It was Vandermonde (1771) who first recognized determinants as independent functions. Laplace (1772) gave the general method of expanding a determinant in terms of its complementary minors: Vandermonde had already given a special case. Immediately following, Lagrange (1773) treated determinants of the second and third order. Lagrange was the first to apply determinants to questions outside elimination theory; he proved many special cases of general identities.
Gauss (1801) made the next advance. Like Lagrange, he made much use of determinants in the theory of numbers. He introduced the word determinants (Laplace had used resultant), though not in the present signification, but rather as applied to the discriminant of a quantic. Gauss also arrived at the notion of reciprocal (inverse) determinants, and came very near the multiplication theorem.

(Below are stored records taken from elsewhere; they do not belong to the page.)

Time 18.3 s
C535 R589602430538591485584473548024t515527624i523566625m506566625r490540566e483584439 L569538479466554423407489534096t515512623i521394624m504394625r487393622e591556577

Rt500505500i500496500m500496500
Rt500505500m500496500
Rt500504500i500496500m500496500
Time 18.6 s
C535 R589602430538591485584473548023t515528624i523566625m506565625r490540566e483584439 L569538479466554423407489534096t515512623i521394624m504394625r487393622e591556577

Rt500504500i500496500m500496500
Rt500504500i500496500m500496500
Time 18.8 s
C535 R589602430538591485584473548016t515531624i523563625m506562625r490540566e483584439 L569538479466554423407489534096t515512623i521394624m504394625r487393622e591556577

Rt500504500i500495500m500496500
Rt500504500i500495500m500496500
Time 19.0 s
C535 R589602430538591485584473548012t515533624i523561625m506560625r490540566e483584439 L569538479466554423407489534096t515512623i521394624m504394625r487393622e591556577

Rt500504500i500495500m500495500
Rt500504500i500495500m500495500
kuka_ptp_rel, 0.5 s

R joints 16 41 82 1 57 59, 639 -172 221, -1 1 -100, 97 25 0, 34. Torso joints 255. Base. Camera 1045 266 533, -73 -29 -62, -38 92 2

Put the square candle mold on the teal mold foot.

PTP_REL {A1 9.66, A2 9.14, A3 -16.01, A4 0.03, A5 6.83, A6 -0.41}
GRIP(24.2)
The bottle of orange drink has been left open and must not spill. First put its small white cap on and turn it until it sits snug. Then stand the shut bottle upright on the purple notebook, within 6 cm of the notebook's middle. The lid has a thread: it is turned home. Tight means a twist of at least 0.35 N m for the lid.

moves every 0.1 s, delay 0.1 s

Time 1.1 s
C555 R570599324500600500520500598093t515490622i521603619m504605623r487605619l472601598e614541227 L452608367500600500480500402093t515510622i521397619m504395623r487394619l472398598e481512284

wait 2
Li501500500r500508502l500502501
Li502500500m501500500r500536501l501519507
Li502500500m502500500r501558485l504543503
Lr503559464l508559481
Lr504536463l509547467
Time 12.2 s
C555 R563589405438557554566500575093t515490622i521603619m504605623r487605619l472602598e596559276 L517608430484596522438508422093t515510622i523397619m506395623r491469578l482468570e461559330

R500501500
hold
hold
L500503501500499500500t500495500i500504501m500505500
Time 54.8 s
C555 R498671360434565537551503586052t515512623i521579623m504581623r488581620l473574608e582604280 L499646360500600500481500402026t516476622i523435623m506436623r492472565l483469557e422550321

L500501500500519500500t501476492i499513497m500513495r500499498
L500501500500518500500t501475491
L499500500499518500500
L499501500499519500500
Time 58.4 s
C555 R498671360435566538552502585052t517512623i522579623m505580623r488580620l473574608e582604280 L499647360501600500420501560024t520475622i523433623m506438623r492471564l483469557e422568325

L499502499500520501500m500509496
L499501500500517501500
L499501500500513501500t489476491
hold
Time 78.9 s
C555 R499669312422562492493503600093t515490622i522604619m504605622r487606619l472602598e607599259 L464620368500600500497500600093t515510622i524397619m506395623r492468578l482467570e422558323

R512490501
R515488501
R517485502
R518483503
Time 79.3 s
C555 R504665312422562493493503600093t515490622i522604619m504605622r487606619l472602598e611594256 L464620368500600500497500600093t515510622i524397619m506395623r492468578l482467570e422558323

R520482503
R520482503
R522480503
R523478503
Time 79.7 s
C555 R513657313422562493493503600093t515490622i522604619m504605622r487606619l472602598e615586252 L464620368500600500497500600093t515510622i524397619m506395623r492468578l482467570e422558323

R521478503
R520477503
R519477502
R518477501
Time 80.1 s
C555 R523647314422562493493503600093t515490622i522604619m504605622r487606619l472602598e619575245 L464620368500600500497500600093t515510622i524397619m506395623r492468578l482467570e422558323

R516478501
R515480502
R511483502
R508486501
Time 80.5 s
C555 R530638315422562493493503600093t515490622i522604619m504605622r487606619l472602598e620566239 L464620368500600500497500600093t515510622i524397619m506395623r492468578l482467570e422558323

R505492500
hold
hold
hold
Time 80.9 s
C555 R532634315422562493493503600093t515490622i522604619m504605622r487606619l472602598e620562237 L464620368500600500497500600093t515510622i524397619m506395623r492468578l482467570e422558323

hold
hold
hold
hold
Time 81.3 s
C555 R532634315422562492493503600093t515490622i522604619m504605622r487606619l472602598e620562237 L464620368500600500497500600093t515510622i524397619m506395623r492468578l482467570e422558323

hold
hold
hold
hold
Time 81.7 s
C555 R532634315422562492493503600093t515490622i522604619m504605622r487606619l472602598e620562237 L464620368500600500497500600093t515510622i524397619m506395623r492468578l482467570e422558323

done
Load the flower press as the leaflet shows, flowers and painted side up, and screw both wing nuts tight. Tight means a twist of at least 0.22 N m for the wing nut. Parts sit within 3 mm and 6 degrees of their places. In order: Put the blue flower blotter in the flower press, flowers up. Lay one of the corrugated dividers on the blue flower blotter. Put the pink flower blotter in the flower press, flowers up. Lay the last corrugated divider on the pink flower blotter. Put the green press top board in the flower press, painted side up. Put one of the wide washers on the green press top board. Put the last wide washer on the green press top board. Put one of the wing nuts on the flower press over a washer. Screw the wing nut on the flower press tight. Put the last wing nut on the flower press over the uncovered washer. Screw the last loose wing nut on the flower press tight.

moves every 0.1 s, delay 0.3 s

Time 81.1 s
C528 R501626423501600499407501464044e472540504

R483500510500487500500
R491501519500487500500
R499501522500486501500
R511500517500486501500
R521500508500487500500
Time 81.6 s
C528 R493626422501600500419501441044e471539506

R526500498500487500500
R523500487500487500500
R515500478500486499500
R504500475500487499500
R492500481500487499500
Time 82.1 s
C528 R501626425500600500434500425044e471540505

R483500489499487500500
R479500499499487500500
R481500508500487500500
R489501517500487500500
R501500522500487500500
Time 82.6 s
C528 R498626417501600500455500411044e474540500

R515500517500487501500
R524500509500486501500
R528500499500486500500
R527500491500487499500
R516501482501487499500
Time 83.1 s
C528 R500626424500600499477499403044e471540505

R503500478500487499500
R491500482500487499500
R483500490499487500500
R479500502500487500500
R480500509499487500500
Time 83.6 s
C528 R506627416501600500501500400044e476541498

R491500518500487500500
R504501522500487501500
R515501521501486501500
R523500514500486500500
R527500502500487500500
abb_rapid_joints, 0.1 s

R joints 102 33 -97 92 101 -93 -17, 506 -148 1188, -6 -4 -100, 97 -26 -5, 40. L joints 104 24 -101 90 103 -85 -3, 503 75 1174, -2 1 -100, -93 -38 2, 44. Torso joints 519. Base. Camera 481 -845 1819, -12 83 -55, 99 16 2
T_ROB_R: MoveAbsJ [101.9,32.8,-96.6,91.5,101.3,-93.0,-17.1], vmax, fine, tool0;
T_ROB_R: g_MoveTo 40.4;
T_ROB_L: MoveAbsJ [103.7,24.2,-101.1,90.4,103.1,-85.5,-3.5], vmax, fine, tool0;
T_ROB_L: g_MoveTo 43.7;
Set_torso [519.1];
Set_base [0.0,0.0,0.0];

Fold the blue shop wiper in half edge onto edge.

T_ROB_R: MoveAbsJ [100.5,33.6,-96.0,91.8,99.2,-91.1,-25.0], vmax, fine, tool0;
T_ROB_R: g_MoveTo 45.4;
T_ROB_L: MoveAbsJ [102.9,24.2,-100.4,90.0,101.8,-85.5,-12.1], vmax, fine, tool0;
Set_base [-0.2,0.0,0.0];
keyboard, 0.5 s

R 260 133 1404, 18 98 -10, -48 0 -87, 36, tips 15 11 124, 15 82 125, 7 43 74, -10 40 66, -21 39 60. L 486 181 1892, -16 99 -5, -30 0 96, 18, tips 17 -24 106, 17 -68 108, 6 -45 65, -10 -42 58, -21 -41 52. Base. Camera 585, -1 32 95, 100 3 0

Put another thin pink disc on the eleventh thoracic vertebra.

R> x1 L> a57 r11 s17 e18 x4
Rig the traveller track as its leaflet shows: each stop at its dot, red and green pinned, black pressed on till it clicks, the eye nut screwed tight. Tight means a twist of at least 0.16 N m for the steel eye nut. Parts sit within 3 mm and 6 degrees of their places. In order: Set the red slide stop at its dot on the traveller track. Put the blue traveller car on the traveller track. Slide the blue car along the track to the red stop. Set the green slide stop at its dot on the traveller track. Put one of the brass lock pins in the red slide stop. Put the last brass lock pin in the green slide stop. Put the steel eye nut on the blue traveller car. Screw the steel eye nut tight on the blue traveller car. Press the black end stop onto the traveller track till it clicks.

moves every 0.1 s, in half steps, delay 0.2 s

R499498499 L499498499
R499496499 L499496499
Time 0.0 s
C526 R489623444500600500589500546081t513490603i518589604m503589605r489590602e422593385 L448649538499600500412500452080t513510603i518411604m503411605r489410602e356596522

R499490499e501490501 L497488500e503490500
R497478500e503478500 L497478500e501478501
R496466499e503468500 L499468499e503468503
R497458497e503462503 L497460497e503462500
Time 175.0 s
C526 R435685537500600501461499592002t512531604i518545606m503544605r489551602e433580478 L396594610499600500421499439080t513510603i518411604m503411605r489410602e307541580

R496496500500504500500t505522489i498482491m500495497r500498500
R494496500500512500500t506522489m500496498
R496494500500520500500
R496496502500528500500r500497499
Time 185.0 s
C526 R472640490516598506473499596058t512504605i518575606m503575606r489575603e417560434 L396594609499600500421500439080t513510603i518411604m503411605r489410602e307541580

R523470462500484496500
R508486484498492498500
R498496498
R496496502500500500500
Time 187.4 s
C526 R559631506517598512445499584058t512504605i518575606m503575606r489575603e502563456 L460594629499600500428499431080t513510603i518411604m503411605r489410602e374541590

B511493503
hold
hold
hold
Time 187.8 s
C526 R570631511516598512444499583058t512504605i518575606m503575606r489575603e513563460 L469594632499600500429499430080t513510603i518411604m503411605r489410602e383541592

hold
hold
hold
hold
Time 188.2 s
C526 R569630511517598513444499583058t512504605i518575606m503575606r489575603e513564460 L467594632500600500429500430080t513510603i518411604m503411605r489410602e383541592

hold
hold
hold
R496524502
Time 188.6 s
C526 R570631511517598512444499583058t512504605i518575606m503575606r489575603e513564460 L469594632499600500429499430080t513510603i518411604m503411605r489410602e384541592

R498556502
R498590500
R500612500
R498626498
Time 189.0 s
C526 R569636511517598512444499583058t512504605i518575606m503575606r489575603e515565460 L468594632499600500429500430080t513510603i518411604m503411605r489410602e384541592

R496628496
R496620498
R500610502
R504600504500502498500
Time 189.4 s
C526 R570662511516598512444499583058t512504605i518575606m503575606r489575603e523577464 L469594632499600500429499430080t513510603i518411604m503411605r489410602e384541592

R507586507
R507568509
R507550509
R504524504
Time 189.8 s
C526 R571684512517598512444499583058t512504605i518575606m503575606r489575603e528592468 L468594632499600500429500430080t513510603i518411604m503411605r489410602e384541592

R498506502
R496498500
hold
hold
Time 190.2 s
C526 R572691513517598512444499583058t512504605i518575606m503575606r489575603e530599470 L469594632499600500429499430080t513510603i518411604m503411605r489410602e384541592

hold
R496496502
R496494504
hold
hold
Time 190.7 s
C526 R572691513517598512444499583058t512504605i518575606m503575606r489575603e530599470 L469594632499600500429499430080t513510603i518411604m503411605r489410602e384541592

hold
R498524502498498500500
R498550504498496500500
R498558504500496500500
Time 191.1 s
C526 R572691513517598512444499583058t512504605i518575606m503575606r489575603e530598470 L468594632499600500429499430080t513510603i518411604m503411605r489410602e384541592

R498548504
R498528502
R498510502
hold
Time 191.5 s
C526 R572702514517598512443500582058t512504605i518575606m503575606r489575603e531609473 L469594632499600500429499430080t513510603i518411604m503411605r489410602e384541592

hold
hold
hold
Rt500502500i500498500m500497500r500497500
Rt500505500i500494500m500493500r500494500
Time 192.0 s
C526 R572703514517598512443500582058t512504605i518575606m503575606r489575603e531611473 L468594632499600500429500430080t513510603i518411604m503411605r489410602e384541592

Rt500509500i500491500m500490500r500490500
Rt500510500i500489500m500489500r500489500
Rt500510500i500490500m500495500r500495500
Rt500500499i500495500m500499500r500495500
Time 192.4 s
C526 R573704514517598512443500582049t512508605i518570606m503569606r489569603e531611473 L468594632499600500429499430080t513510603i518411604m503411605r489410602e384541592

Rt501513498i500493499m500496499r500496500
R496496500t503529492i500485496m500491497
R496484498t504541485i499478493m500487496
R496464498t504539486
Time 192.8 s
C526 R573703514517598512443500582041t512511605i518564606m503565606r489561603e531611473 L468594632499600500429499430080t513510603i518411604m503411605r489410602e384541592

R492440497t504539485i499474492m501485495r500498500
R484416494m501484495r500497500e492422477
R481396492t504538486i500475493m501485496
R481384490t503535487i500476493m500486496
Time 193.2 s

The next contributor of importance is Binet (1811, 1812), who formally stated the theorem relating to the product of two matrices of m columns and n rows, which for the special case of m = n reduces to the multiplication theorem. On the same day (Nov. 30, 1812) that Binet presented his paper to the Academy, Cauchy also presented one on the subject. (See Cauchy-Binet formula.) In this he used the word determinant in its present sense, summarized and simplified what was then known on the subject, improved the notation, and gave the multiplication theorem with a proof more satisfactory than Binet's. With him begins the theory in its generality.
The next important figure was Jacobi (from 1827). He early used the functional determinant which Sylvester later called the Jacobian, and in his memoirs in Crelle for 1841 he specially treats this subject, as well as the class of alternating functions which Sylvester has called alternants. About the time of Jacobi's last memoirs, Sylvester (1839) and Cayley began their work.
The study of special forms of determinants has been the natural result of the completion of the general theory. Axisymmetric determinants have been studied by Lebesgue, Hesse, and Sylvester; persymmetric determinants by Sylvester and Hankel; circulants by Catalan, Spottiswoode, Glaisher, and Scott; skew determinants and Pfaffians, in connection with the theory of orthogonal transformation, by Cayley; continuants by Sylvester; Wronskians (so called by Muir) by Christoffel and Frobenius; compound determinants by Sylvester, Reiss, and Picquet; Jacobians and Hessians by Sylvester; and symmetric gauche determinants by Trudi. Of the text-books on the subject Spottiswoode's was the first. In America, Hanus (1886) and Weld (1893) published treatises.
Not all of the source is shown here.